Apologies in advance for the length of this post, Im trying to describe something rather complex.

There are a couple of possibilies, either I have grabbed completely the wrong end of the stick in the interaction between widgets and gtk,

or Ive identified potential for a significant painting optimisation on wxWidgets GTK when using non-native controls and buttons (possibly only with gtk on Xserver).

Before I launch into the post below in anger as a minor aside is there any reason that freeze() and thaw() are not implemented for gtk since the underlying GDK has them ?

In considering the bulk of the post below then please let me know if Ive found something valid, and also the prospects of the proposed fix working.

right ready ? here we go.


This is going to get really complicated to explain, but I believe this is the most significant cause of our ‘slow screen draw’ problem

Reading this page is fundamental to understanding the problem, along with understanding how wxWidgets maps onto GTK:gdk

http://library.gnome.org/devel/gtk/stable/chap-drawing-model.html

Note the major difference in how child ‘window’ and ‘non-window’ widgets are redrawn and that for hierarchical redrawing “This process is applied recursively for all the GTK_NO_WINDOW descendants of the original widget.”

And that….” When you draw on a GdkWindow, your drawing gets clipped by any child windows that it may intersect.

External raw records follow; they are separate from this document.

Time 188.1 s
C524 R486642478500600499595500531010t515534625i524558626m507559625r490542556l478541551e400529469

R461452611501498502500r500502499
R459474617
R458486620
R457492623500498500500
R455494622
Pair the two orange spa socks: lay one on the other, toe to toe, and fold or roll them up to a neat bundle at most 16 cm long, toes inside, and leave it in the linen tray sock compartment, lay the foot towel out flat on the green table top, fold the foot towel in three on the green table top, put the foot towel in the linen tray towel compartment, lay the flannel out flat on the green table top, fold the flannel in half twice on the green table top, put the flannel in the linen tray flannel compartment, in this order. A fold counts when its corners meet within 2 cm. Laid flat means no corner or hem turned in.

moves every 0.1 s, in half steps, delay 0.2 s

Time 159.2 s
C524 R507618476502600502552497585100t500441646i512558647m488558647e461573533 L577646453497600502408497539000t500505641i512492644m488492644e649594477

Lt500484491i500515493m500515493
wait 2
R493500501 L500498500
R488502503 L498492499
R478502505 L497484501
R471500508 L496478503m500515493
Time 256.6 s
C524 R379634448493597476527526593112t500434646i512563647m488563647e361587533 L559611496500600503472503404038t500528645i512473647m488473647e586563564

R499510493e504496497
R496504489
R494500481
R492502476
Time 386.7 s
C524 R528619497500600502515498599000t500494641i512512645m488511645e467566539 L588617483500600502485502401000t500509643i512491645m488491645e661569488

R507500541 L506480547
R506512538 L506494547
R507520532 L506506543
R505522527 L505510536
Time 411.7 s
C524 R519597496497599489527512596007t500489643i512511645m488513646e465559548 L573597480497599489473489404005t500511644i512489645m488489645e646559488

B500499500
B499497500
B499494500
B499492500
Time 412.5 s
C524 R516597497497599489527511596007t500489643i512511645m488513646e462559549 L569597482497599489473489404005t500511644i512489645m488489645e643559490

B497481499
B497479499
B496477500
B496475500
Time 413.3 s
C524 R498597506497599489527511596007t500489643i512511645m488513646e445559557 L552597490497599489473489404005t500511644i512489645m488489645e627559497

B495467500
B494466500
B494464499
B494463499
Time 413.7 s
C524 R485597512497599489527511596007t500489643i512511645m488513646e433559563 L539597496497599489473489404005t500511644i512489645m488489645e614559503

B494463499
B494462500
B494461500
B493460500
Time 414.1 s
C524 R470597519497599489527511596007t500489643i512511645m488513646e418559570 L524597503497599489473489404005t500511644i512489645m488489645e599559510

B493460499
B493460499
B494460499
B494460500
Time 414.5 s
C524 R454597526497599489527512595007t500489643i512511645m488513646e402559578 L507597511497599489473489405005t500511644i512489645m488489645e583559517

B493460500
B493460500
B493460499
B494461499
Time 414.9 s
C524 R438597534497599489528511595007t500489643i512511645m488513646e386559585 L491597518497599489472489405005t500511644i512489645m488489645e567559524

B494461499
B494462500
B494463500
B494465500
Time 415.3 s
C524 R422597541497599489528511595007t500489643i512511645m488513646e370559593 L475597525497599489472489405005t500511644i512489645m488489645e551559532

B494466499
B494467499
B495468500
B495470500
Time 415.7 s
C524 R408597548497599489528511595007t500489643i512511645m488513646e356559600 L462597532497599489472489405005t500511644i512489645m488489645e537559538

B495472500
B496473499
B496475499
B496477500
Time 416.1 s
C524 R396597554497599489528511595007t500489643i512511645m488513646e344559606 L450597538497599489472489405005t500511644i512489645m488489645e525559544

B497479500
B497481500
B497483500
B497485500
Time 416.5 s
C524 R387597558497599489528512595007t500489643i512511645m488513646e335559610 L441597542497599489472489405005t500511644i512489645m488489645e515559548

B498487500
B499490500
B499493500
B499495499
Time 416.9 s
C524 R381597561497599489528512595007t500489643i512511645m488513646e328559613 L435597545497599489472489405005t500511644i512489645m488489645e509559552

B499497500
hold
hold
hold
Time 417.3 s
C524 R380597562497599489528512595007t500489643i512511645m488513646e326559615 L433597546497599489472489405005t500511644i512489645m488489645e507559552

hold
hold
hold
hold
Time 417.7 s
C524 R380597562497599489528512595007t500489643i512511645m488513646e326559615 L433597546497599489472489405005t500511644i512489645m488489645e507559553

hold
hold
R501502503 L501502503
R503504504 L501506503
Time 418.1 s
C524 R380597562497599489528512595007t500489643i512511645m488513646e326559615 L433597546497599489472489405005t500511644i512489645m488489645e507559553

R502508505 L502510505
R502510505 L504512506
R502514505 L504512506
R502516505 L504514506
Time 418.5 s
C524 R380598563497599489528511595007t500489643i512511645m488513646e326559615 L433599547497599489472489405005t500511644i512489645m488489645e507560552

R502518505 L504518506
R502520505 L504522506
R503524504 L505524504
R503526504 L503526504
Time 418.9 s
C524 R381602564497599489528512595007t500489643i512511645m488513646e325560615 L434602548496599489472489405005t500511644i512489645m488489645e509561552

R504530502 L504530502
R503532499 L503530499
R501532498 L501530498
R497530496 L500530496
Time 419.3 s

Sometimes you need to draw over your child windows as well; for example, when drawing a drag-handle to resize something. In this case, turn on the GDK_INCLUDE_INFERIORS subwindow mode for the GdkGC which you use for drawing”

Also pay attention to the section on double buffering and in particular automatic double buffering.

Now lets turn to wxWidgets. The base window class has several requirements that don’t map too well onto gdk, which are that it can be a container for further windows and controls and that the client area can be drawn on, this resulted in the creation of the gtk_pizza class which performs these tasks. At a GTK level this derives from GtkScolledWindow – So on GTK on Xserver this means every control is a separate child window.

This must have been seen to be a problem, since some classes derived from wxWindow (e.g. wxButton) use a ‘native’ gtk button instead of a gtk_pizza, hence at a GTK level they are ‘non-window’ widgets.

(still with me ? – said this was going to get complicated)

….now our control (which is essentially a custom bitmap button) is derived from wxWindow, not wxBitmapButton. This means at a GTK level it is a SEPARATE CHILD WINDOW, not a ‘non-window’ widget.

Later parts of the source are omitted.